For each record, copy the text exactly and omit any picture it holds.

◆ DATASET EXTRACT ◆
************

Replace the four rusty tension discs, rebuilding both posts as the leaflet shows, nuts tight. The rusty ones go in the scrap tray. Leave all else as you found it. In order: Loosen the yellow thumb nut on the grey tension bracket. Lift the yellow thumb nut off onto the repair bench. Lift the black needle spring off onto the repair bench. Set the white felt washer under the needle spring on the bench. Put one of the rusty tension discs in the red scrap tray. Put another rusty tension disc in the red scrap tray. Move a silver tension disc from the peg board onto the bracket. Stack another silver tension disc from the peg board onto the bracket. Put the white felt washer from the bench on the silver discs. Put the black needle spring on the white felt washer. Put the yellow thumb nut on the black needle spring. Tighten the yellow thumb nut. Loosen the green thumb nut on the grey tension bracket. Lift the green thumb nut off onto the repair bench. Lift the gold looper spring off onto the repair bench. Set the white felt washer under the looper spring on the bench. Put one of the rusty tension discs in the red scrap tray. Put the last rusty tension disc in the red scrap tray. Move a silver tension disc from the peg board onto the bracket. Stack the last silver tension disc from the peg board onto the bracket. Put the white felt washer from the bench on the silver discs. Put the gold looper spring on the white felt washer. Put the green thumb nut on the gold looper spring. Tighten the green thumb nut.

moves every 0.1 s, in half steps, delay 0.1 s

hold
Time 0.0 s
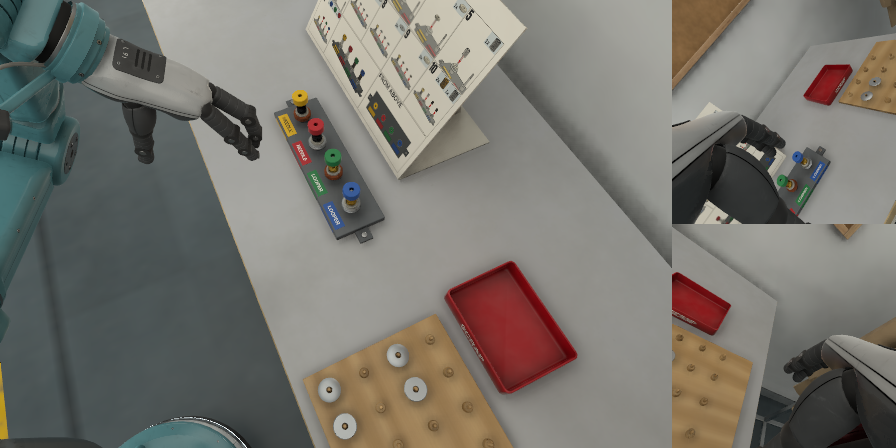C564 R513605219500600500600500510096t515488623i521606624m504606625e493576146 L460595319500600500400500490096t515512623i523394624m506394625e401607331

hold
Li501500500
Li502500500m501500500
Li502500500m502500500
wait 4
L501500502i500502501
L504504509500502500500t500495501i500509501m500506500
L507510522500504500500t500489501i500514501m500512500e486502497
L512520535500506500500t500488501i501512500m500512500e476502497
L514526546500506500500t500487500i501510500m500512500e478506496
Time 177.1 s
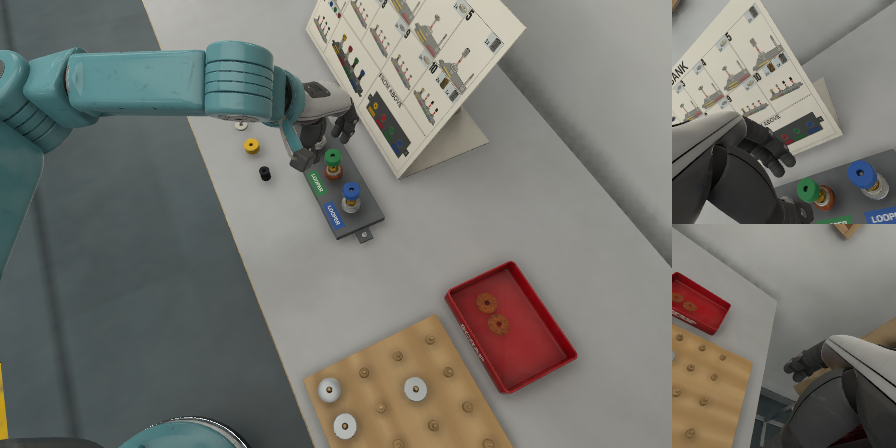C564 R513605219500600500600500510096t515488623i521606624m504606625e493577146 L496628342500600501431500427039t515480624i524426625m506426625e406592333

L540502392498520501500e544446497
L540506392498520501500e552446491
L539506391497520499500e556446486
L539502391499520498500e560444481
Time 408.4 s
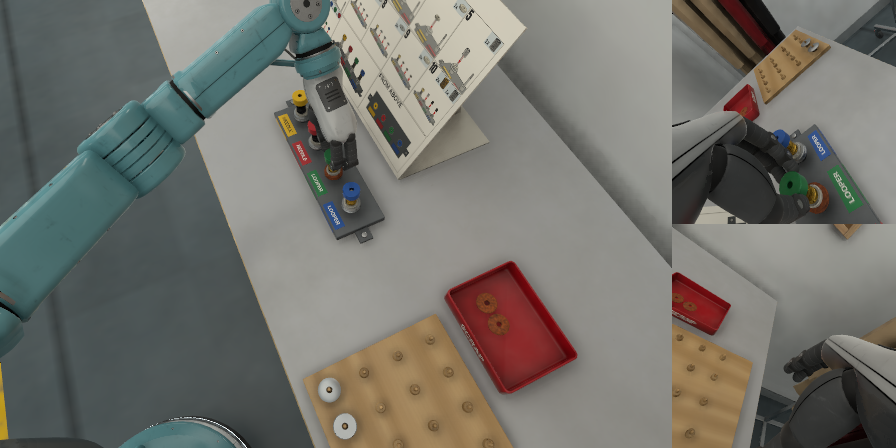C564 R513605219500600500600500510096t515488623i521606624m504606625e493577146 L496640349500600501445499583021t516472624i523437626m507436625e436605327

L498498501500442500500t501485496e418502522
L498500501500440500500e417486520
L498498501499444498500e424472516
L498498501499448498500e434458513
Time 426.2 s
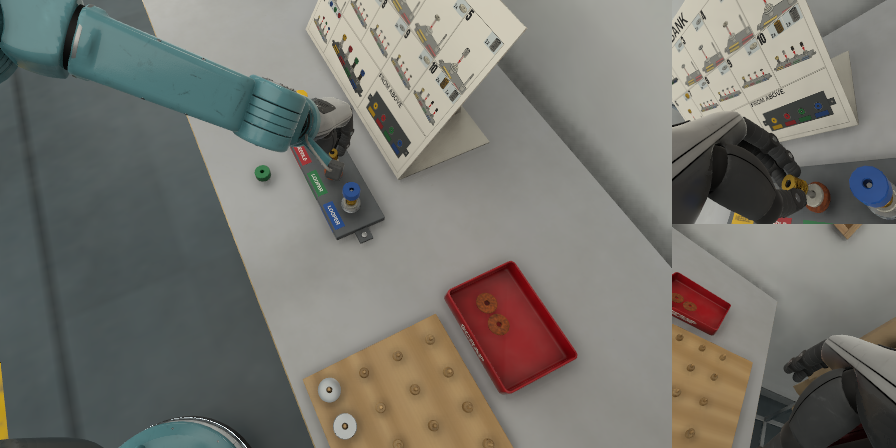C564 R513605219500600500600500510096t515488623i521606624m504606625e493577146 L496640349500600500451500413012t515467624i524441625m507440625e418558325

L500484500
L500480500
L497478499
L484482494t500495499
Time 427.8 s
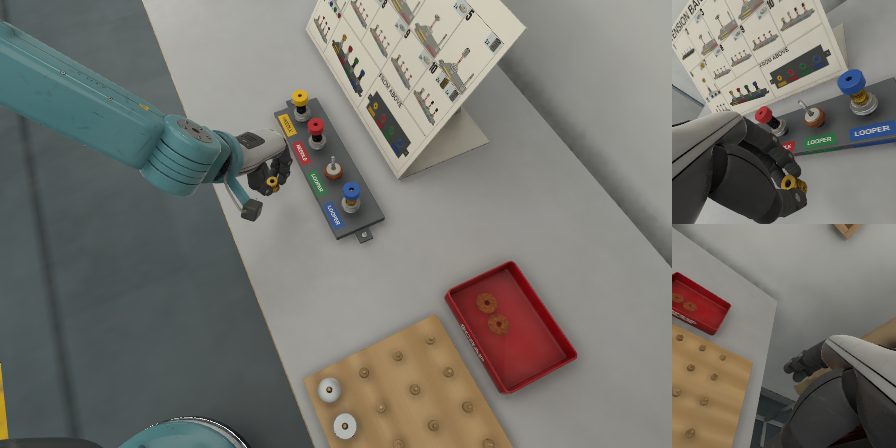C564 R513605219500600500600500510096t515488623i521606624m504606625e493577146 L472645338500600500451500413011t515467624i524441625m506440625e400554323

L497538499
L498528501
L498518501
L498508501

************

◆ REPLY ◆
Replace the four rusty tension discs, rebuilding both posts as the leaflet shows, nuts tight. The rusty ones go in the scrap tray. Leave all else as you found it. In order: Loosen the yellow thumb nut on the grey tension bracket. Lift the yellow thumb nut off onto the repair bench. Lift the black needle spring off onto the repair bench. Set the white felt washer under the needle spring on the bench. Put one of the rusty tension discs in the red scrap tray. Put another rusty tension disc in the red scrap tray. Move a silver tension disc from the peg board onto the bracket. Stack another silver tension disc from the peg board onto the bracket. Put the white felt washer from the bench on the silver discs. Put the black needle spring on the white felt washer. Put the yellow thumb nut on the black needle spring. Tighten the yellow thumb nut. Loosen the green thumb nut on the grey tension bracket. Lift the green thumb nut off onto the repair bench. Lift the gold looper spring off onto the repair bench. Set the white felt washer under the looper spring on the bench. Put one of the rusty tension discs in the red scrap tray. Put the last rusty tension disc in the red scrap tray. Move a silver tension disc from the peg board onto the bracket. Stack the last silver tension disc from the peg board onto the bracket. Put the white felt washer from the bench on the silver discs. Put the gold looper spring on the white felt washer. Put the green thumb nut on the gold looper spring. Tighten the green thumb nut.

moves every 0.1 s, in half steps, delay 0.1 s

hold
Time 0.0 s
C564 R513605219500600500600500510096t515488623i521606624m504606625e493576146 L460595319500600500400500490096t515512623i523394624m506394625e401607331

hold
Li501500500
Li502500500m501500500
Li502500500m502500500
wait 4
L501500502i500502501
L504504509500502500500t500495501i500509501m500506500
L507510522500504500500t500489501i500514501m500512500e486502497
L512520535500506500500t500488501i501512500m500512500e476502497
L514526546500506500500t500487500i501510500m500512500e478506496
Time 177.1 s
C564 R513605219500600500600500510096t515488623i521606624m504606625e493577146 L496628342500600501431500427039t515480624i524426625m506426625e406592333

L540502392498520501500e544446497
L540506392498520501500e552446491
L539506391497520499500e556446486
L539502391499520498500e560444481
Time 408.4 s
C564 R513605219500600500600500510096t515488623i521606624m504606625e493577146 L496640349500600501445499583021t516472624i523437626m507436625e436605327

L498498501500442500500t501485496e418502522
L498500501500440500500e417486520
L498498501499444498500e424472516
L498498501499448498500e434458513
Time 426.2 s
C564 R513605219500600500600500510096t515488623i521606624m504606625e493577146 L496640349500600500451500413012t515467624i524441625m507440625e418558325

L500484500
L500480500
L497478499
L484482494t500495499
Time 427.8 s
C564 R513605219500600500600500510096t515488623i521606624m504606625e493577146 L472645338500600500451500413011t515467624i524441625m506440625e400554323

L497538499
L498528501
L498518501
L498508501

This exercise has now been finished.